Wall St and oil dive as investors fret over rates, China
By Pete Schroeder
WASHINGTON (Reuters) -U.S. stocks fell Tuesday, and oil slid over 1% as investors found fresh concerns over whether the Federal Reserve was done hiking interest rates and the resilience of China’s economy.
All three major U.S. equity indexes were down in midday trading, after a stronger-than-expected report on U.S. retail sales data.
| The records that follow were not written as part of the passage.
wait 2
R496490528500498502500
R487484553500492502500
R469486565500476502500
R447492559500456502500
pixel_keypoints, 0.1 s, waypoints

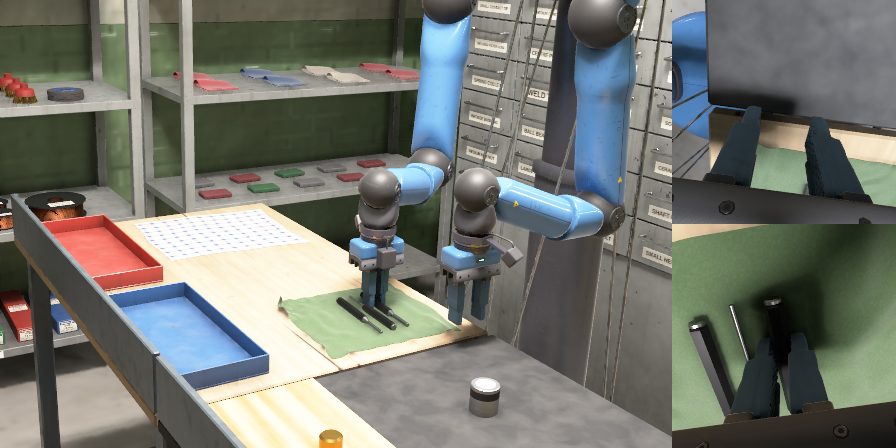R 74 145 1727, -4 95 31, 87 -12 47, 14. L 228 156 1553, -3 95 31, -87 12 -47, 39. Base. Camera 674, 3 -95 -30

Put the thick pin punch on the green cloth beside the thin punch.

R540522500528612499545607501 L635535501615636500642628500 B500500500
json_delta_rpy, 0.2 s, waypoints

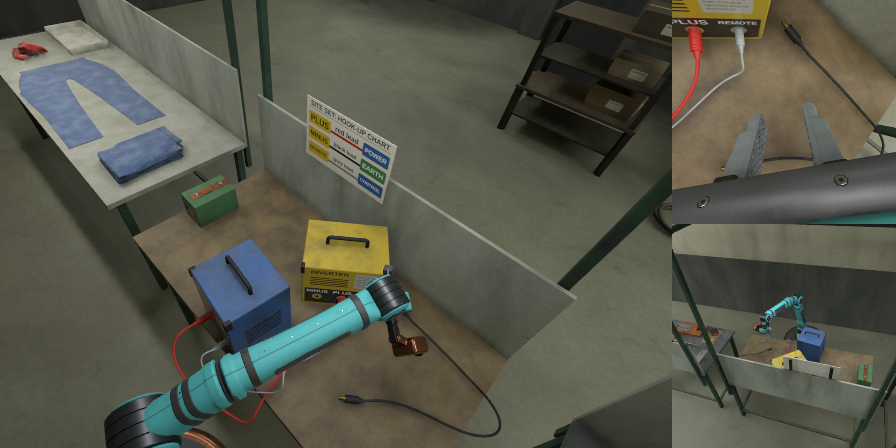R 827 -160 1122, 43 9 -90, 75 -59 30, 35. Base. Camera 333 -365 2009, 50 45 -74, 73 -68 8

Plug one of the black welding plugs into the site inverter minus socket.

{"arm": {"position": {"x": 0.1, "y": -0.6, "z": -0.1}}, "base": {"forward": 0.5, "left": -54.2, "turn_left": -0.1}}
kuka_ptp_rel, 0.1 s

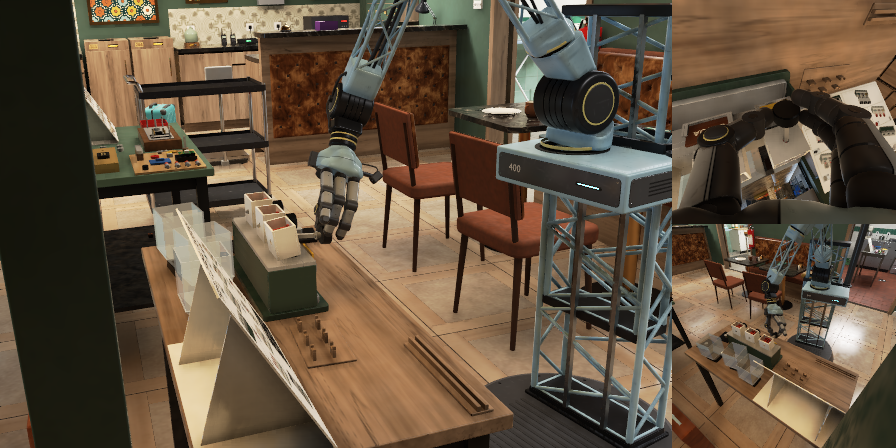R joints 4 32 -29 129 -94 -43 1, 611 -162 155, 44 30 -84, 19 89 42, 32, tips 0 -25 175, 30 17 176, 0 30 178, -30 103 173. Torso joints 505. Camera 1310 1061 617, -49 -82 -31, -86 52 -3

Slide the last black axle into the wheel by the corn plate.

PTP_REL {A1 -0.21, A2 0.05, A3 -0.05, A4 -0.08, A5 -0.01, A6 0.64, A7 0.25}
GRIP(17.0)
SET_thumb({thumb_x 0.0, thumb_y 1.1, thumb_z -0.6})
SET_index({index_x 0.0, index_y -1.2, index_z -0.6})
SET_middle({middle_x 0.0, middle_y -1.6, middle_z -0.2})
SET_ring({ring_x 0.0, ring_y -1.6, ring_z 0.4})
The U.S. Commerce Department reported that U.S. retail sales had increased by 0.7% in July, ahead of the 0.4% boost economists had anticipated, leading investors to wonder if the Fed may have longer to go on its rate-hiking campaign to tame inflation.
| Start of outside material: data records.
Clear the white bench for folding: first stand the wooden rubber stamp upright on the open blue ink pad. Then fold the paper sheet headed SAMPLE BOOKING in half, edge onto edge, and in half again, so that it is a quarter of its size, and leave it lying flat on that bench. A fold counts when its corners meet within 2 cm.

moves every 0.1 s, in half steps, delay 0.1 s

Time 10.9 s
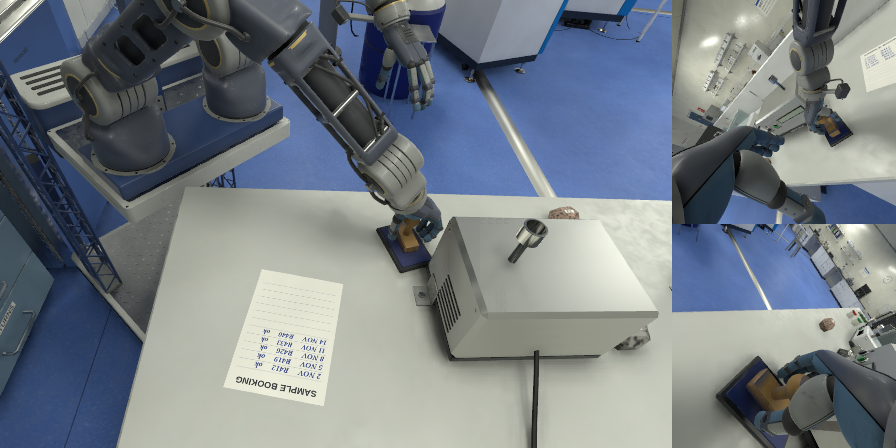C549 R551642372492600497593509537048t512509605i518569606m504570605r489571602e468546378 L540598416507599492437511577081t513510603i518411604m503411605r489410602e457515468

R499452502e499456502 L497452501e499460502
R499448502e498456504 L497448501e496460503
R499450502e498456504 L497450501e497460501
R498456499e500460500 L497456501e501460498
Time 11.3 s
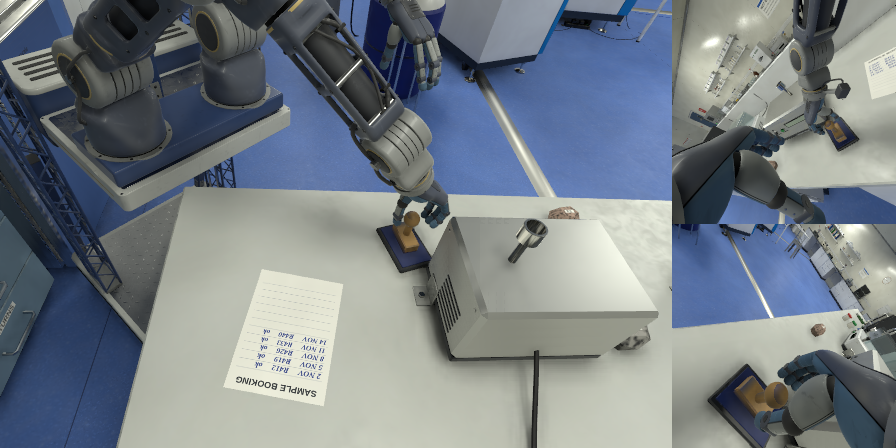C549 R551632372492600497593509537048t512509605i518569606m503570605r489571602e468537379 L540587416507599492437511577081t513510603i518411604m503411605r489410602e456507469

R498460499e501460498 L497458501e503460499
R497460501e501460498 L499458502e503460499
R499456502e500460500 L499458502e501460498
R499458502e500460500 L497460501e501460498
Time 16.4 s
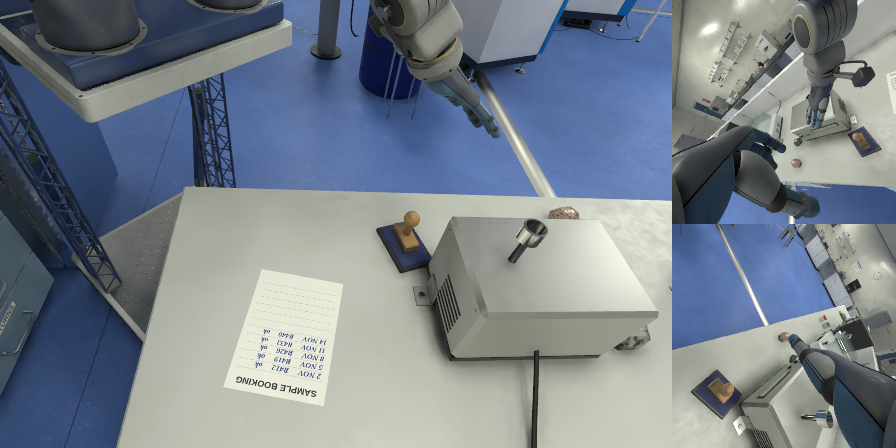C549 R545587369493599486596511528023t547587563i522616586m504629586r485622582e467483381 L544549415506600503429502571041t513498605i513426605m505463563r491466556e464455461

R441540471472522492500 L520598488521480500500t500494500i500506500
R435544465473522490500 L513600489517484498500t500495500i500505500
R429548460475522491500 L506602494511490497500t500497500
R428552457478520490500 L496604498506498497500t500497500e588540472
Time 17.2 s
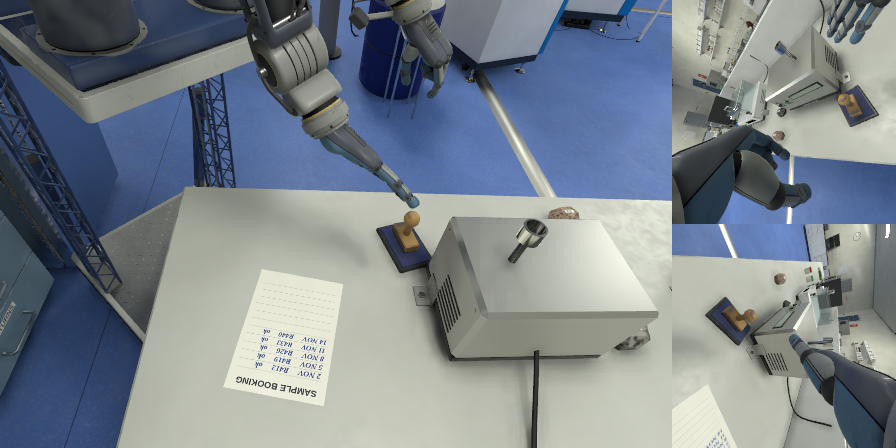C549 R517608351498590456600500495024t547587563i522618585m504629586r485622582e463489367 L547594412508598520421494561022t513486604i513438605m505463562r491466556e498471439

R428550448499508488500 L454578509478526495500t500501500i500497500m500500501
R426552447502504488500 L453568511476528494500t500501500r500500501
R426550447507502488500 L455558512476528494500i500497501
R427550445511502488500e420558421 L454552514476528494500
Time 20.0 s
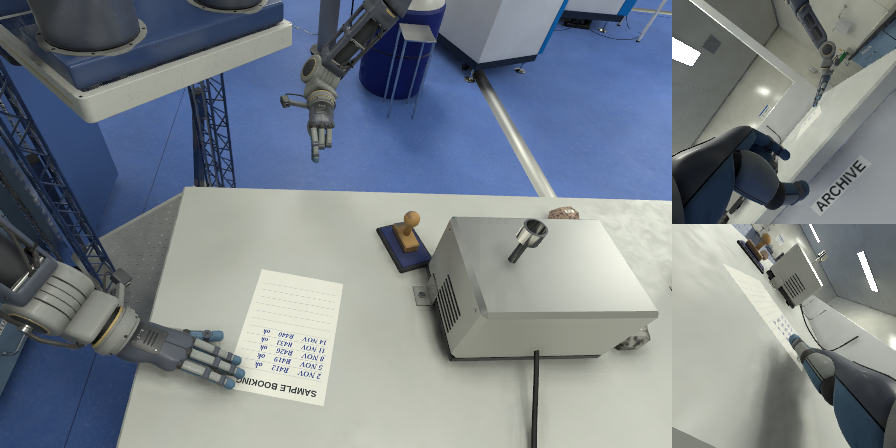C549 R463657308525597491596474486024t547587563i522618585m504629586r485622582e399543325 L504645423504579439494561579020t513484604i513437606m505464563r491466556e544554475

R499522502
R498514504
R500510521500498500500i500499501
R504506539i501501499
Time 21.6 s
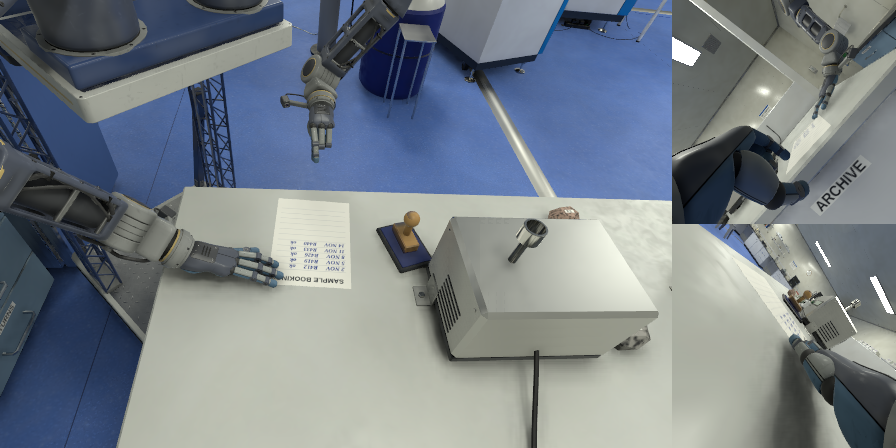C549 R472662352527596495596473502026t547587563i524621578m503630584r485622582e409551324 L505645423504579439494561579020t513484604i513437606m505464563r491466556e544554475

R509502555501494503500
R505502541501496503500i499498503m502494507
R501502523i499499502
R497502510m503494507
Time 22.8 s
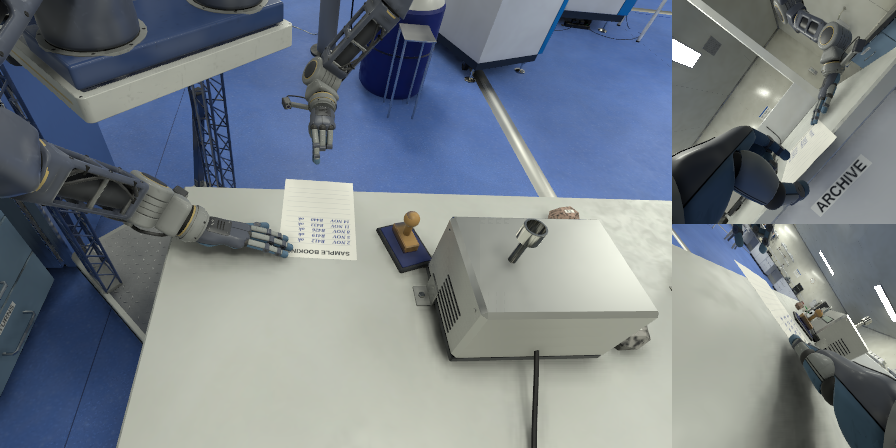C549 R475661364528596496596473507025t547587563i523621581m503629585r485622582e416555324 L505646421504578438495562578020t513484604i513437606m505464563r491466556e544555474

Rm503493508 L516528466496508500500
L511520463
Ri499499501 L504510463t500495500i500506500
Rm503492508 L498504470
The Dow Jones Industrial Average and S&P 500 were both down 0.85%, and the Nasdaq Composite dropped 0.71% in the early afternoon.
The MSCI world equity index, which tracks shares in 45 nations, was last down 0.75%.
“Given the fact that we are so hyper-vigilant about the Fed and what their next step will be in September, it isn’t surprising that the market reacted with jitters, given that the retail sales number might indicate that the Fed would continue to raise rates,” said Peter Anderson, founder of Andersen Capital Management in Boston.
However, others argued the single surprise in economic data is likely not enough to fundamentally change Fed thinking.
“Yields on both 2-year and 10-year treasuries moved a bit following the report but the sales data do not support any material change in expectations for the next Fed meeting,” said Jeffrey Roach, chief economist for LPL Financial.
U.S. 10-year Treasury yields briefly hit 10-month highs, reaching as much as 4.274% earlier in the day before dipping back to 4.20% later.
Elsewhere, concerns about the strength of China’s economy weighed on oil markets, where crude dipped by nearly 2% on sluggish economic data from the country and concerns Beijing’s surprise rate cuts were insufficient.
Brent crude was last down 1.9% at $84.57 a barrel, while U.S. crude fell 2.21% at $80.69 per barrel.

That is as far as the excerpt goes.